General information
- Location: NH 16, Summadevi, Srikakulam district, Andhra Pradesh India
- Coordinates: 18°48′32″N 84°28′02″E﻿ / ﻿18.808897°N 84.467259°E
- Elevation: 58 m (190 ft)
- System: Passenger train station
- Owner: Indian Railways
- Operator: South Coast Railway
- Line: Howrah–Chennai main line
- Platforms: 2
- Tracks: 2

Construction
- Structure type: Standard (on-ground station)

Other information
- Status: Functioning
- Station code: SUDV

History
- Opened: 1899
- Former names: East Coast State Railway

Services
| Preceding station | Indian Railways |  |  | Following station |
| Mandasa Road towards Howrah Junction |  | South Coast Railway zoneHowrah–Chennai main line |  | Palasa towards Chennai Central |

= Summadevi railway station =

Railway station in Andhra Pradesh, India

Summadevi railway station is a railway station on the Khurda Road–Visakhapatnam section, part of the Howrah–Chennai main line under the Visakhapatnam railway division of the South Coast Railway zone.
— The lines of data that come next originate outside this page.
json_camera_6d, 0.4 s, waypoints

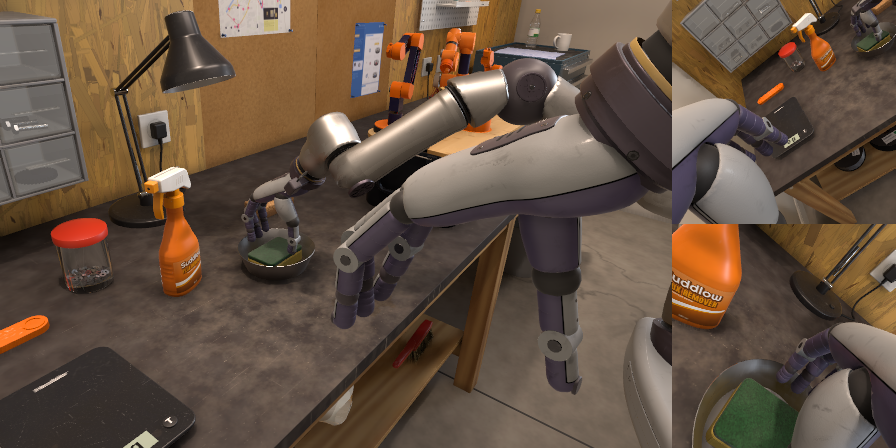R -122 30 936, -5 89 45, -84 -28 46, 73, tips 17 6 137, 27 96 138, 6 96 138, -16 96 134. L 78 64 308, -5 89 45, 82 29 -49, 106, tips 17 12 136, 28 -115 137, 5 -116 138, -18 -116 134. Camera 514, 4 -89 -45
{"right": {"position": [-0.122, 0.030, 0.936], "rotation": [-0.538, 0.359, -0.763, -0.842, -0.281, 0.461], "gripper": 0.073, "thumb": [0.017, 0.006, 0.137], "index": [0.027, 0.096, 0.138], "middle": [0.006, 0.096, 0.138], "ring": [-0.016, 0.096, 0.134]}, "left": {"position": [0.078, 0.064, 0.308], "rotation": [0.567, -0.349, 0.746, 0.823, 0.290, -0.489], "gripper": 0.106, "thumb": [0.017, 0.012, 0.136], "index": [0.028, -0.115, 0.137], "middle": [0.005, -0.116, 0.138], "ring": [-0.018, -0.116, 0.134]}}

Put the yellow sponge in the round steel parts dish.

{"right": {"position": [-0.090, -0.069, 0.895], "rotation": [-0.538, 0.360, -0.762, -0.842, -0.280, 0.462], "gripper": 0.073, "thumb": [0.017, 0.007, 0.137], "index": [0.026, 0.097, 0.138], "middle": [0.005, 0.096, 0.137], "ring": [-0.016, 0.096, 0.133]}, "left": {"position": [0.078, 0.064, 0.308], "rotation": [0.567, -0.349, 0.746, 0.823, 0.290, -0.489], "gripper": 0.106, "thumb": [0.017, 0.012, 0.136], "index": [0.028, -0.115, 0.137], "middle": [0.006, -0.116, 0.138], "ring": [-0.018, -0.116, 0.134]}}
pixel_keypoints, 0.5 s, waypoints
It is situated beside National Highway 16, at Summadevi in Srikakulam district in the Indian state of Andhra Pradesh.

==History==
Between 1893 and 1896, the coastal railway track from Cuttack to Vijayawada was built and opened to traffic by the East Coast State Railway. The route was electrified in several phases. The Khurda–Visakhapatnam section was completely electrified by 2002 and the Howrah–Chennai route was fully electrified in 2005.